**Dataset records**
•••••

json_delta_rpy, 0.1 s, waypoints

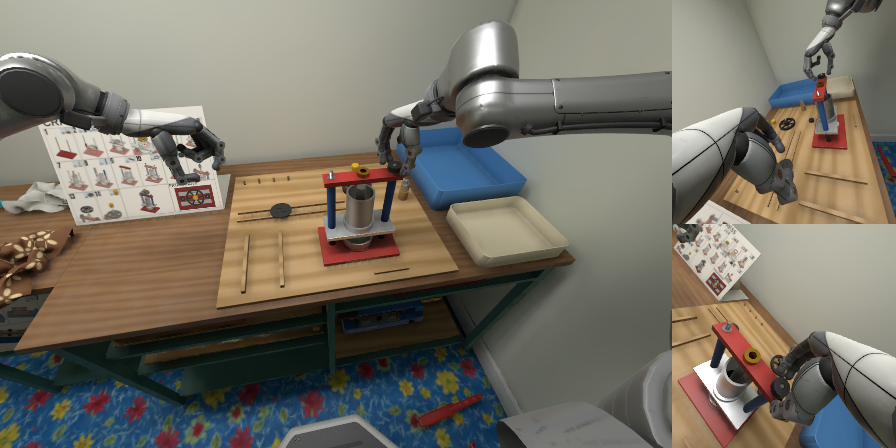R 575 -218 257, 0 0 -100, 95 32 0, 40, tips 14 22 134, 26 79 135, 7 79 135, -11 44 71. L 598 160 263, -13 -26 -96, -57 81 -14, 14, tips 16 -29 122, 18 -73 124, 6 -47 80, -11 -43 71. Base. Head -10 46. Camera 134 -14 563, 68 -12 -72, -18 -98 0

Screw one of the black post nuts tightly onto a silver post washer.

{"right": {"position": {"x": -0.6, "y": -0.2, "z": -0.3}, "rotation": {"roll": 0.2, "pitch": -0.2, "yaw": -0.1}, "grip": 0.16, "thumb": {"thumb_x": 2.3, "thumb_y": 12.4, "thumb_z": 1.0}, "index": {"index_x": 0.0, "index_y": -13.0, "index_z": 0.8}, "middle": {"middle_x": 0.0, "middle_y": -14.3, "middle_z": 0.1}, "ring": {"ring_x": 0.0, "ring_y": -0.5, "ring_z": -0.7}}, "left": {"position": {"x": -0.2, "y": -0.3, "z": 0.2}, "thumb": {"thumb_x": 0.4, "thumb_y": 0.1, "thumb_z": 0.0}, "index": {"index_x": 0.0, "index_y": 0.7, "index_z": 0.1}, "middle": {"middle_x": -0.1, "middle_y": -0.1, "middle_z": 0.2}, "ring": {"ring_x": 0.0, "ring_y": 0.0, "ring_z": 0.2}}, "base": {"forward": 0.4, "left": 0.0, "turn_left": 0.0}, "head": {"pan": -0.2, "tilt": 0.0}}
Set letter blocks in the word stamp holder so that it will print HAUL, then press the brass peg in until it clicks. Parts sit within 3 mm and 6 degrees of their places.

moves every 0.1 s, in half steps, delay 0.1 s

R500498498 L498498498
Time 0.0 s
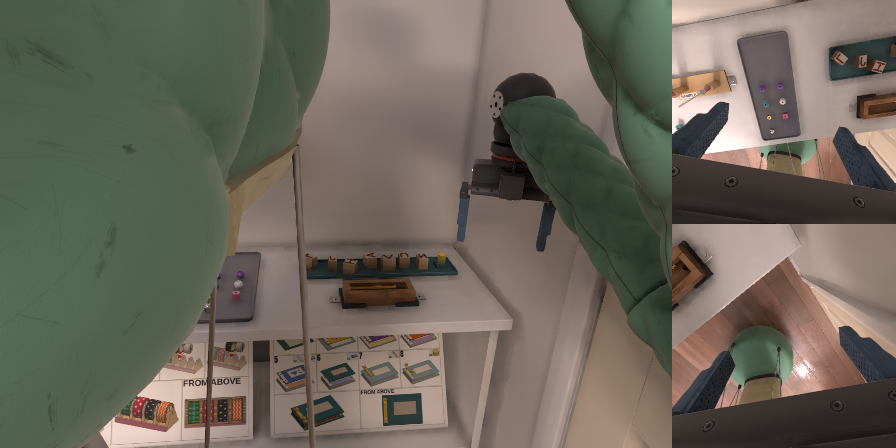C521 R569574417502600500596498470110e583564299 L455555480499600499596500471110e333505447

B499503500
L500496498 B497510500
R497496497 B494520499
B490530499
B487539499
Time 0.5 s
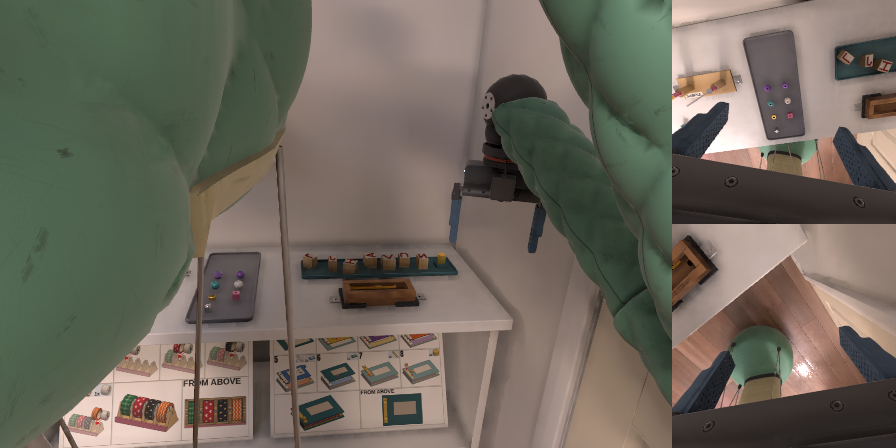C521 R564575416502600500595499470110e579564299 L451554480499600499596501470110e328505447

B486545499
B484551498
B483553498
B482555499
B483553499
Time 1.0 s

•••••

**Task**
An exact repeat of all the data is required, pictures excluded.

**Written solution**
json_delta_rpy, 0.1 s, waypoints

R 575 -218 257, 0 0 -100, 95 32 0, 40, tips 14 22 134, 26 79 135, 7 79 135, -11 44 71. L 598 160 263, -13 -26 -96, -57 81 -14, 14, tips 16 -29 122, 18 -73 124, 6 -47 80, -11 -43 71. Base. Head -10 46. Camera 134 -14 563, 68 -12 -72, -18 -98 0

Screw one of the black post nuts tightly onto a silver post washer.

{"right": {"position": {"x": -0.6, "y": -0.2, "z": -0.3}, "rotation": {"roll": 0.2, "pitch": -0.2, "yaw": -0.1}, "grip": 0.16, "thumb": {"thumb_x": 2.3, "thumb_y": 12.4, "thumb_z": 1.0}, "index": {"index_x": 0.0, "index_y": -13.0, "index_z": 0.8}, "middle": {"middle_x": 0.0, "middle_y": -14.3, "middle_z": 0.1}, "ring": {"ring_x": 0.0, "ring_y": -0.5, "ring_z": -0.7}}, "left": {"position": {"x": -0.2, "y": -0.3, "z": 0.2}, "thumb": {"thumb_x": 0.4, "thumb_y": 0.1, "thumb_z": 0.0}, "index": {"index_x": 0.0, "index_y": 0.7, "index_z": 0.1}, "middle": {"middle_x": -0.1, "middle_y": -0.1, "middle_z": 0.2}, "ring": {"ring_x": 0.0, "ring_y": 0.0, "ring_z": 0.2}}, "base": {"forward": 0.4, "left": 0.0, "turn_left": 0.0}, "head": {"pan": -0.2, "tilt": 0.0}}
Set letter blocks in the word stamp holder so that it will print HAUL, then press the brass peg in until it clicks. Parts sit within 3 mm and 6 degrees of their places.

moves every 0.1 s, in half steps, delay 0.1 s

R500498498 L498498498
Time 0.0 s
C521 R569574417502600500596498470110e583564299 L455555480499600499596500471110e333505447

B499503500
L500496498 B497510500
R497496497 B494520499
B490530499
B487539499
Time 0.5 s
C521 R564575416502600500595499470110e579564299 L451554480499600499596501470110e328505447

B486545499
B484551498
B483553498
B482555499
B483553499
Time 1.0 s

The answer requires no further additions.